I have previously written about vacating settlement agreements on the grounds of mutual mistake. Here is a case where the court actually reformed the parties’ settlement agreement on the grounds of mutual mistake.
In Banker v. Banker, 53 A.D.3d 1105 (3rd Dept. 2008), the parties’ oral stipulation of settlement, which was incorporated but not merged into their 2005 judgment of divorce, provided that the parties would subdivide a parcel of property located in Delaware County. However, despite that provision, after the judgment of divorce was entered, the defendant refused to do so. In response to a motion by plaintiff to enforce the stipulation, Supreme Court, in February 2006, ordered defendant to obtain subdivision approval from the Town.
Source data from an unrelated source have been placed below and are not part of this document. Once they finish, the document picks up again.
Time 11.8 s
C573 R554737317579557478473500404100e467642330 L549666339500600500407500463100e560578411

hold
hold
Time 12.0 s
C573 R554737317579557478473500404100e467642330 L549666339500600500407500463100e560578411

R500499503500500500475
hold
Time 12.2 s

The Planning Board denied defendant’s subsequent subdivision application after discovering that the property was encumbered by a restrictive covenant against further subdivision. In March 2006, defendant moved to reargue and/or renew February 2006 order, and requested a hearing to determine equitable distribution.
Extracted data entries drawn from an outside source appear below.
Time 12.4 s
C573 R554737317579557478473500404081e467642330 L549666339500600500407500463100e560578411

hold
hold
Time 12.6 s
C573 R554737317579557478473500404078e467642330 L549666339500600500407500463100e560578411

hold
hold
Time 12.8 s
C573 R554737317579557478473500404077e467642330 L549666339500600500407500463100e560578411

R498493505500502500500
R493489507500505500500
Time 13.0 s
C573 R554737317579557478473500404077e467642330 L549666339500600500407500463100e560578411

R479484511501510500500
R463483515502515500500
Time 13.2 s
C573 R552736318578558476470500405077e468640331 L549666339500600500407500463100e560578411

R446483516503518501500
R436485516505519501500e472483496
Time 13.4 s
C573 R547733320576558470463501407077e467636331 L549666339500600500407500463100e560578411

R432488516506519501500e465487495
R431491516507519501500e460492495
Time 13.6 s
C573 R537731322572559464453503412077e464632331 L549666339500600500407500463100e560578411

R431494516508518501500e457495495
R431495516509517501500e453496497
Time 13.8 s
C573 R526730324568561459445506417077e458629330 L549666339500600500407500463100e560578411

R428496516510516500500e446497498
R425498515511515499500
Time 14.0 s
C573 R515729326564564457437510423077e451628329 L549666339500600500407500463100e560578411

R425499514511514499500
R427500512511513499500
Supreme Court reserved decision on all pending matters pertaining to the parties until an appraisal of the property was completed. Because the parties could not agree on an appraiser, the court appointed one and directed the parties, once the appraisal was complete, to settle the matter in a private auction or buyout. The appraiser completed the appraisal in June 2006. By letter dated October 4, 2006, defendant requested the opportunity to offer further proof of value. Plaintiff made a similar request and explained that the parties had not been able to settle the matter or agree on a private auction.
Plaintiff responded with a motion seeking that the parties’ interests in the property be declared in conformance with the terms set forth in the stipulation and the values established in the appraisal, as well as an order allowing her to buy out defendant’s share of the property. Defendant opposed the motion, arguing that the appraisal should not be adopted without an opportunity by the parties to cross-examine the appraiser and submit other evidence of valuation. Supreme Court ordered a hearing to permit the parties to cross-examine the appraiser, but made it clear that no other testimony or evidence of valuation would be permitted.
Following the hearing, at which Supreme Court again denied defendant’s request to submit further evidence, the court determined the interests of the parties in the property to be 83% for plaintiff and 17% for defendant. The court, fixed the parties’ interests as indicated above, appointed a receiver, and ordered the public sale of the property. Defendant appealed. The Appellate Division rejected defendant’s argument that Supreme Court exceeded its authority by reforming the parties’ stipulation of settlement. Where, as here, a mutual mistake rendered a portion of the parties’ settlement agreement impossible or impracticable, “the relevant settlement provision was properly set aside”. No dispute existed that the parties’ agreement to physically divide the property could not occur given the restrictive covenant; and even defendant was not attempting to have the parties’ stipulation enforced. Thus, after giving the parties ample opportunity to reach a new agreement, the trial court was correct to move forward by appointing an appraiser so that an equitable distribution of the property, in as close accordance as possible with the intent of the parties as expressed in their settlement, could be achieved.
The Appellate Division noted that to achieve reformation or recission of the stipulation of settlement, one of the parties should have commenced a plenary action, rather than proceeding by motion but, in the context of this matter, concluded the defect to be nonfatal. However, the lower court erred in resolving this matter without a full hearing permitting the parties to offer proof of valuation. The court is authorized to appoint an independent appraiser in a matrimonial action but, unless the parties have stipulated otherwise, the court must afford the parties the opportunity to review the appraisal, cross-examine the appraiser and offer additional evidence on valuation. Although the record contained evidence that the parties consented to Supreme Court’s appointment of the appraiser, it did not suggest that the parties agreed to be bound by the resulting appraisal.
This is an example of a situation where the mutual mistake allowed the court to reform the parties’ settlement agreement. While those circumstances tend to be limited, the lawyers in Banker recognized that since the property could not be subdivided, it had to be sold or one of the parties would buy out the other party’s interest. The question of valuation was secondary to the remedy chosen by the court as a result of reformation of the agreement. At the same time, it is rather surprising that neither divorce attorney was aware of the covenant, since both parties, presumably, had access to the real property records and the property’s abstract of title.